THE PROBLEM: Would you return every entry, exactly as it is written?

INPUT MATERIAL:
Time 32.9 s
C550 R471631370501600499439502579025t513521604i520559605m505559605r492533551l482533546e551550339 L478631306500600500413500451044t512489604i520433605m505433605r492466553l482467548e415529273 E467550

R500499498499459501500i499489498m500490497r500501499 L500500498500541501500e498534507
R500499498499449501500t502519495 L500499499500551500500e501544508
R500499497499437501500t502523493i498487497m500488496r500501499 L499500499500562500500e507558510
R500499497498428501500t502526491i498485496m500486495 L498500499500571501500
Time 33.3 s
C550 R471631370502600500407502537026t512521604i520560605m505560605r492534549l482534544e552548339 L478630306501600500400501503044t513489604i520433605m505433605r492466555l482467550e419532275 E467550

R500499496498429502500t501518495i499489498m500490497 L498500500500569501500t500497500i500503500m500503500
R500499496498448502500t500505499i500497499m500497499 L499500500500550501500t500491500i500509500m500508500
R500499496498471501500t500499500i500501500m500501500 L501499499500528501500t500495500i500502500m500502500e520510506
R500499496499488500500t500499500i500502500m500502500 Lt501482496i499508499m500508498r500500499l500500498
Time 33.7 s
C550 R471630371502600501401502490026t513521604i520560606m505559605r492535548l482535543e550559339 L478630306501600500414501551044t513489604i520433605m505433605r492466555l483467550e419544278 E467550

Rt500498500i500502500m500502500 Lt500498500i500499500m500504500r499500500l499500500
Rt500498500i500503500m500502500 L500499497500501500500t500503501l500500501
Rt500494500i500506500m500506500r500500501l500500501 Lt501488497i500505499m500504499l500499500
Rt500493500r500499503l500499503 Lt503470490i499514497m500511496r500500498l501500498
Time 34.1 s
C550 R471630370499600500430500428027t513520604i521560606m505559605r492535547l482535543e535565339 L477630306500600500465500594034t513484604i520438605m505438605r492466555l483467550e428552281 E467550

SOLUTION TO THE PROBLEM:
Time 32.9 s
C550 R471631370501600499439502579025t513521604i520559605m505559605r492533551l482533546e551550339 L478631306500600500413500451044t512489604i520433605m505433605r492466553l482467548e415529273 E467550

R500499498499459501500i499489498m500490497r500501499 L500500498500541501500e498534507
R500499498499449501500t502519495 L500499499500551500500e501544508
R500499497499437501500t502523493i498487497m500488496r500501499 L499500499500562500500e507558510
R500499497498428501500t502526491i498485496m500486495 L498500499500571501500
Time 33.3 s
C550 R471631370502600500407502537026t512521604i520560605m505560605r492534549l482534544e552548339 L478630306501600500400501503044t513489604i520433605m505433605r492466555l482467550e419532275 E467550

R500499496498429502500t501518495i499489498m500490497 L498500500500569501500t500497500i500503500m500503500
R500499496498448502500t500505499i500497499m500497499 L499500500500550501500t500491500i500509500m500508500
R500499496498471501500t500499500i500501500m500501500 L501499499500528501500t500495500i500502500m500502500e520510506
R500499496499488500500t500499500i500502500m500502500 Lt501482496i499508499m500508498r500500499l500500498
Time 33.7 s
C550 R471630371502600501401502490026t513521604i520560606m505559605r492535548l482535543e550559339 L478630306501600500414501551044t513489604i520433605m505433605r492466555l483467550e419544278 E467550

Rt500498500i500502500m500502500 Lt500498500i500499500m500504500r499500500l499500500
Rt500498500i500503500m500502500 L500499497500501500500t500503501l500500501
Rt500494500i500506500m500506500r500500501l500500501 Lt501488497i500505499m500504499l500499500
Rt500493500r500499503l500499503 Lt503470490i499514497m500511496r500500498l501500498
Time 34.1 s
C550 R471630370499600500430500428027t513520604i521560606m505559605r492535547l482535543e535565339 L477630306500600500465500594034t513484604i520438605m505438605r492466555l483467550e428552281 E467550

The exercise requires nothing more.